40% is a very low threshold to run on a first pass, I think. What is your key length? Can you post the Match Options configuration screen? It's not looking like your data is actually complete enough to make any meaningful matches. Can you also explain why you're looking for such a nebulous match?
I started at the default threshold and i got 4 matches from my original data. these were all exact matches but i was hoping for Alteryx to be able to look at the numbers and at least give me a number/percentage to say that it could, maybe be a match.
I have different data from customers than what is in our work systems and some of it is hand keyed so there are always some errors. Other times the system may take off some of the first digits.

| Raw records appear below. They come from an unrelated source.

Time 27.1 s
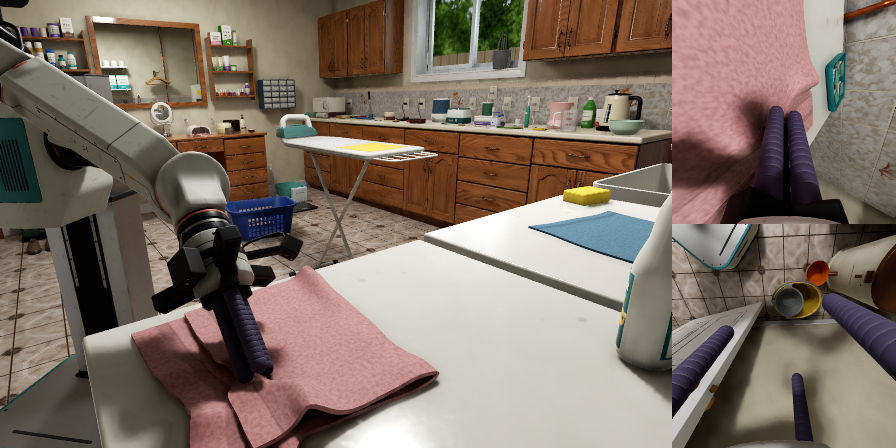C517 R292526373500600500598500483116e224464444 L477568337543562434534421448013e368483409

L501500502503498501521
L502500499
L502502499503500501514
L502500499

These are all invoice numbers, many of them have a consistent length. The largest ones are 15 characters (mostly digits, sometimes some letters in there), down to about 8 characters. the data has about 100,000 lines of data or so, so the idea is to find some that are a close match and then manually go over them to determine if they actually are.
Yesterday was my first attempt using the fuzzy match, so I am really unsure how to use it, it seems better suited for more consistent data like names, addresses, and phone numbers.
A couple things jump out to me. First of all you're not using a matching algorithm at all, so you're only able to get exact key matches. Second, you're not generating any keys, and since you're using a length longer than your longest number, it becomes a standard join. Third, Double Metaphone with digits tries to "pronounce" the "word" and then matches the numbers. Since all you have is numbers, it also won't help you.
I took your sample and ran a Character Jaro Distance and only got one match with a key length of 4, but because of the nature of this dataset I doubt fuzzy will get you a great result. Because the numbers are in a block, I think that Fuzzy Match may be less powerful than other methods. It's a bit more art than science, so there's always some tuning, but your use case probably has a better way to associate the data.
My first thought is to look for corroborating data that could be used to associate the numbers, and find a join method appropriate for whatever that data is. Perhaps names, products, service codes, city/state/zip or a combination of those are available. If it were me, I'd look for more metadata on each of these to try to join on.
If you can, for example, just get the location code isolated and convert it to VString then you could do a Jaro fuzzy to see if there were transposed characters ('41223' typed in as '42123') or substitution characters typed in erroneously ('41223' is typed in as '41222'). It may also help to read a bit about how the fuzzy algorithms work, because that can inform your decision a ton.